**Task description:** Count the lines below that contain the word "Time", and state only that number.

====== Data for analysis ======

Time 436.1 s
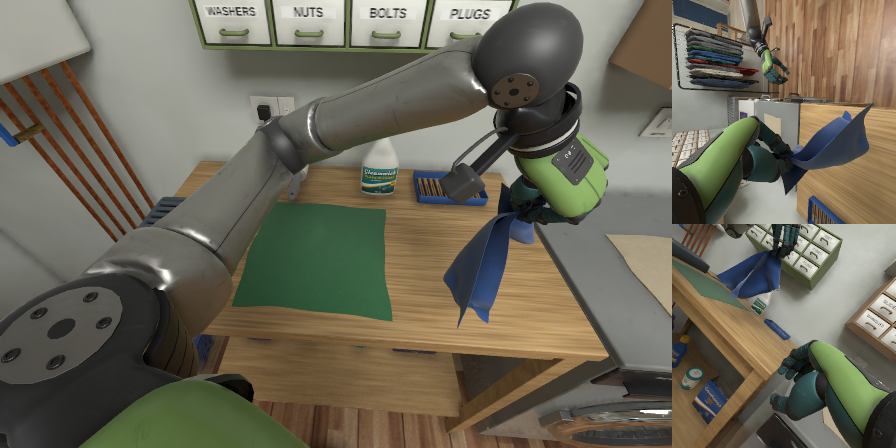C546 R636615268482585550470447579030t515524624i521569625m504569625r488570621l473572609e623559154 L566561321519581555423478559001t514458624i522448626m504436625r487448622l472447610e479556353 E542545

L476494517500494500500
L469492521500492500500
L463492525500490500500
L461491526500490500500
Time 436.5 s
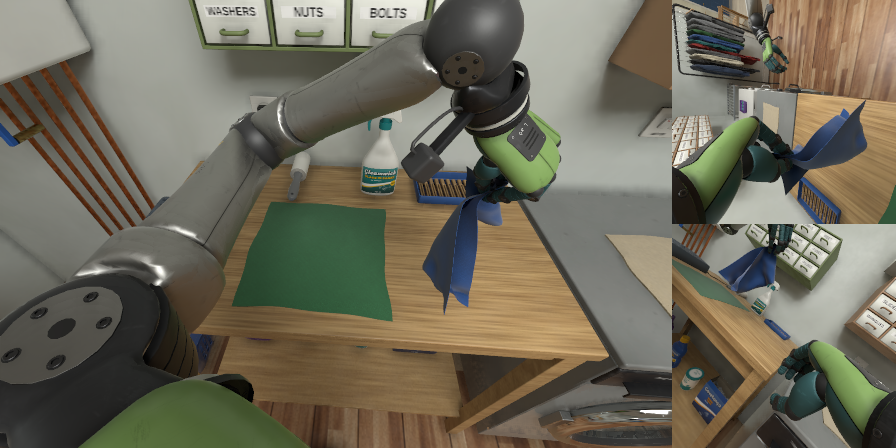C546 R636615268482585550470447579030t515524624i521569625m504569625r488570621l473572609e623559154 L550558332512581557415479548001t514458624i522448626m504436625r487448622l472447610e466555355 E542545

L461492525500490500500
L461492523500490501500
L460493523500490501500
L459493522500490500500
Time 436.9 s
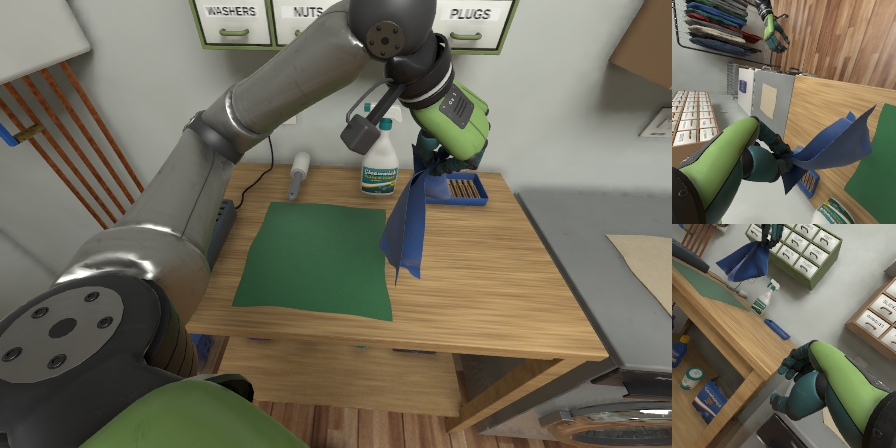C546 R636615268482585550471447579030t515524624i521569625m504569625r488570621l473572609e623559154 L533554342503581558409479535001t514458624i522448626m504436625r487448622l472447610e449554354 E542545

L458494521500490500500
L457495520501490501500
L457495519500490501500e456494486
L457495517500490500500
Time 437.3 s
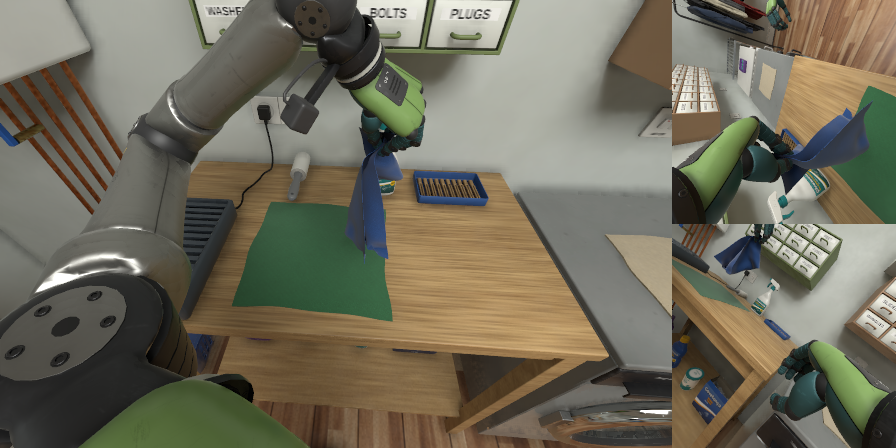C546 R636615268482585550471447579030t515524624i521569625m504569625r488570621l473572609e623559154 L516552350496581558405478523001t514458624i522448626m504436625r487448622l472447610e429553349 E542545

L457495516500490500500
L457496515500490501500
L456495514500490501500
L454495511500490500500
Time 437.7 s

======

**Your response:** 5